Dentre os princípios que iluminam o novo Direito Constitucional, ganha cada vez mais relevo, inclusive na jurisprudência do Supremo Tribunal Federal, o princípio da proporcionalidade.

É possível vislumbrar duas funções distintas desempenhadas pelo referido princípio no sistema normativo. Na primeira delas, o princípio da proporcionalidade configura instrumento de salvaguarda dos direitos fundamentais contra a ação limitativa que o Estado impõe a esses direitos.

De outro lado, o princípio em exame também cumpre a relevante missão de funcionar como critério para solução de conflitos de direitos fundamentais, através de juízos comparativos de ponderação dos interesses envolvidos no caso concreto.

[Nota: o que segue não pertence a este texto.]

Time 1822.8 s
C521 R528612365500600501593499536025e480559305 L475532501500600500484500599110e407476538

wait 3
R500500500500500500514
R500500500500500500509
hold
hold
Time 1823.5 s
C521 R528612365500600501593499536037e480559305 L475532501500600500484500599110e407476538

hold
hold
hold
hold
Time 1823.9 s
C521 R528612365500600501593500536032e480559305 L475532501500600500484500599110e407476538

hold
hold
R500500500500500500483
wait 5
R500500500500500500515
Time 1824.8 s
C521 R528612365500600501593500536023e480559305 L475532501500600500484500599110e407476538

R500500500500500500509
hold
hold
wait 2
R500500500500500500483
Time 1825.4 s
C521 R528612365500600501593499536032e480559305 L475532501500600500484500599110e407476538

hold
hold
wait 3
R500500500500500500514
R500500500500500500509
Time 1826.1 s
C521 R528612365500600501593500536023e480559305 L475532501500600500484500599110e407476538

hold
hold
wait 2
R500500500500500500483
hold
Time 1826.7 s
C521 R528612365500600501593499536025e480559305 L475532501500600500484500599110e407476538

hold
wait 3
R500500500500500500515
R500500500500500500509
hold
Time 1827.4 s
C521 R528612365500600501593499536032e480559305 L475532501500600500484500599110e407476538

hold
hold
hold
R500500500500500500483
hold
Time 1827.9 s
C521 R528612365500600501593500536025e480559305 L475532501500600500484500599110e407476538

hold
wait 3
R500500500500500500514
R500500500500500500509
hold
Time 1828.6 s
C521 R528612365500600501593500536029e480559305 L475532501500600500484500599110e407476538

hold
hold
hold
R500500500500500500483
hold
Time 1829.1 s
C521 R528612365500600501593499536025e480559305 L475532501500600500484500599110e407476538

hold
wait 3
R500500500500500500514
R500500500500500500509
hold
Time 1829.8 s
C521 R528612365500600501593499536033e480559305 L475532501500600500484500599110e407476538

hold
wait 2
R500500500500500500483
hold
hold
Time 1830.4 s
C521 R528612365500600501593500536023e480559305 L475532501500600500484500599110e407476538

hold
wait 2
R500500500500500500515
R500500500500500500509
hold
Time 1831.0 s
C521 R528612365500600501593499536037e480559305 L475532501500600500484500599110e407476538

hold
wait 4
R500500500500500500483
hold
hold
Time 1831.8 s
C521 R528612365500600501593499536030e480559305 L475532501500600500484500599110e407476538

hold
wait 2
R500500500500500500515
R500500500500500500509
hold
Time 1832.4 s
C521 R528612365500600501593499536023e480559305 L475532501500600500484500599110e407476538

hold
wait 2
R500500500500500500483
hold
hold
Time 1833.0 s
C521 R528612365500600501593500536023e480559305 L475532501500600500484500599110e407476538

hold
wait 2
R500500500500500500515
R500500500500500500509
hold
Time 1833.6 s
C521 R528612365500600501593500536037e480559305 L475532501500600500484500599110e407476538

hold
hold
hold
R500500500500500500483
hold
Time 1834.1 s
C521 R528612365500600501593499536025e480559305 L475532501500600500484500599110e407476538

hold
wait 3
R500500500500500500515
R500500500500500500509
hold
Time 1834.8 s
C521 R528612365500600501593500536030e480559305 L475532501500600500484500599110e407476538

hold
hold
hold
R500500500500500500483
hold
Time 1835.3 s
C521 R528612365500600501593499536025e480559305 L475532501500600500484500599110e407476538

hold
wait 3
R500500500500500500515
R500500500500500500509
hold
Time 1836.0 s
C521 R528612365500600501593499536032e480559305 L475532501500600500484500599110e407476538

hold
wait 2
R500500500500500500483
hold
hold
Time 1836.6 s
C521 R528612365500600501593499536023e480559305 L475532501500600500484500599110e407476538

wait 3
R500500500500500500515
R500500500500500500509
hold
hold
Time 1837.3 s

Esta função é ressaltada por PAULO BONAVIDES (1), in verbis:

“Uma das aplicações mais proveitosas contidas potencialmente no princípio da proporcionalidade é aquela que o faz instrumento de interpretação toda vez que ocorre antagonismo entre direitos fundamentais e se busca daí solução conciliatória, para a qual o princípio é indubitavelmente apropriado. As cortes constitucionais européias, nomeadamente o Tribunal de Justiça da Comunidade Européia, já fizeram uso freqüente do princípio para diminuir ou eliminar a colisão de tais direitos.”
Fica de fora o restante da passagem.